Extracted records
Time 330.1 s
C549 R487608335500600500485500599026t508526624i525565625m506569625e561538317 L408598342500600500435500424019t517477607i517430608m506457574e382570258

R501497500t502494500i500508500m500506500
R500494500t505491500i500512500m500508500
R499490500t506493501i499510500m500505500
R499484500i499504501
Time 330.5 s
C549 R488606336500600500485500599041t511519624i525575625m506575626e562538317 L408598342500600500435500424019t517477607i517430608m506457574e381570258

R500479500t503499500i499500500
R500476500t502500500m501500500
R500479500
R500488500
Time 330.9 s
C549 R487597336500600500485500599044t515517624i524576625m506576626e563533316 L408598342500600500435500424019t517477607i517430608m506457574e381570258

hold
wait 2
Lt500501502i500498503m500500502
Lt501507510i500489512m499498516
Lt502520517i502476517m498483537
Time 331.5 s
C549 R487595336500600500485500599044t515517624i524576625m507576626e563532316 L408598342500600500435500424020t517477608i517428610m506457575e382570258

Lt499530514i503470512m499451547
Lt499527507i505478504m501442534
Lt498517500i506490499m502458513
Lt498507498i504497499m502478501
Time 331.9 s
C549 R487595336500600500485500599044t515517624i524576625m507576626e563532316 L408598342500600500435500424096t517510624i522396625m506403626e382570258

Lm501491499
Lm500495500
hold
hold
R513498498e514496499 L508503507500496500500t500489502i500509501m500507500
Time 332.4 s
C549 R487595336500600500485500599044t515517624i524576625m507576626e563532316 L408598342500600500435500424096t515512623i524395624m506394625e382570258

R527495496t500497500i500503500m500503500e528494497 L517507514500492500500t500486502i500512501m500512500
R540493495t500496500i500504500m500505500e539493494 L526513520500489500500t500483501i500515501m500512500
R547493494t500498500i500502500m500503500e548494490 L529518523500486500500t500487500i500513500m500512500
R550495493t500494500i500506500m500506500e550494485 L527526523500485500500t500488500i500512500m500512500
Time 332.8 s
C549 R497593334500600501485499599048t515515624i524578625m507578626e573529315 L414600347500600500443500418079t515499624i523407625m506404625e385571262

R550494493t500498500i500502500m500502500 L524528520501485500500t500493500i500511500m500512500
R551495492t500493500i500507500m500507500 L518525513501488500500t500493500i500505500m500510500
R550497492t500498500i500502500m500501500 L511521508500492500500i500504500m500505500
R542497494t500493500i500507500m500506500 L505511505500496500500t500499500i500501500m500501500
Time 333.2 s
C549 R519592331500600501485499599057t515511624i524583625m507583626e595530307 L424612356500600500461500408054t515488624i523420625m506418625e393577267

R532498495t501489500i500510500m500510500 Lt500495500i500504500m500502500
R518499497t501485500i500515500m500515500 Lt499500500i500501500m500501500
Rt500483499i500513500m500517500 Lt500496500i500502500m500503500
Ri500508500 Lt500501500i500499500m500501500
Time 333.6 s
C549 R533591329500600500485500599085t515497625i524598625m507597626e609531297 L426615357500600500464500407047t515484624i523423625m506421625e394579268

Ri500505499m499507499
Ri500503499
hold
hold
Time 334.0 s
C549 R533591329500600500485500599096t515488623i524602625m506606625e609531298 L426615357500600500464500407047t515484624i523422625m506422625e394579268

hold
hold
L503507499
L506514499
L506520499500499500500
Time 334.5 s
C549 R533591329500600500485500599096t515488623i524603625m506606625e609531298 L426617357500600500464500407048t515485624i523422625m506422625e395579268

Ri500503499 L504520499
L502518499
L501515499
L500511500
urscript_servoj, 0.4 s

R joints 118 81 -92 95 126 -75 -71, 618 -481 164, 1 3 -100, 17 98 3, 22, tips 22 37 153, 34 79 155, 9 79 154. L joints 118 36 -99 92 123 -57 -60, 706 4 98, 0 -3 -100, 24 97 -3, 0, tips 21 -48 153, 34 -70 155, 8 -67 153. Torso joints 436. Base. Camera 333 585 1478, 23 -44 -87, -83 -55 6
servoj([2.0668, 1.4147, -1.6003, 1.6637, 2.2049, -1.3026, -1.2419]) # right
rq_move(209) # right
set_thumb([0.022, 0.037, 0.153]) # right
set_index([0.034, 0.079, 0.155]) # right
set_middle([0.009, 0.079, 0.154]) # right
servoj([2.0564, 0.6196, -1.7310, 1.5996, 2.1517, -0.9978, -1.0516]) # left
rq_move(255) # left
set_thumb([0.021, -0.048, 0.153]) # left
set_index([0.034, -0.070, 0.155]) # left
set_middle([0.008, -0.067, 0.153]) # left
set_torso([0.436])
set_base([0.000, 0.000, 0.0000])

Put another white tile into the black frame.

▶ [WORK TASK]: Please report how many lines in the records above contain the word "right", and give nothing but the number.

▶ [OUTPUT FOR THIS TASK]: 5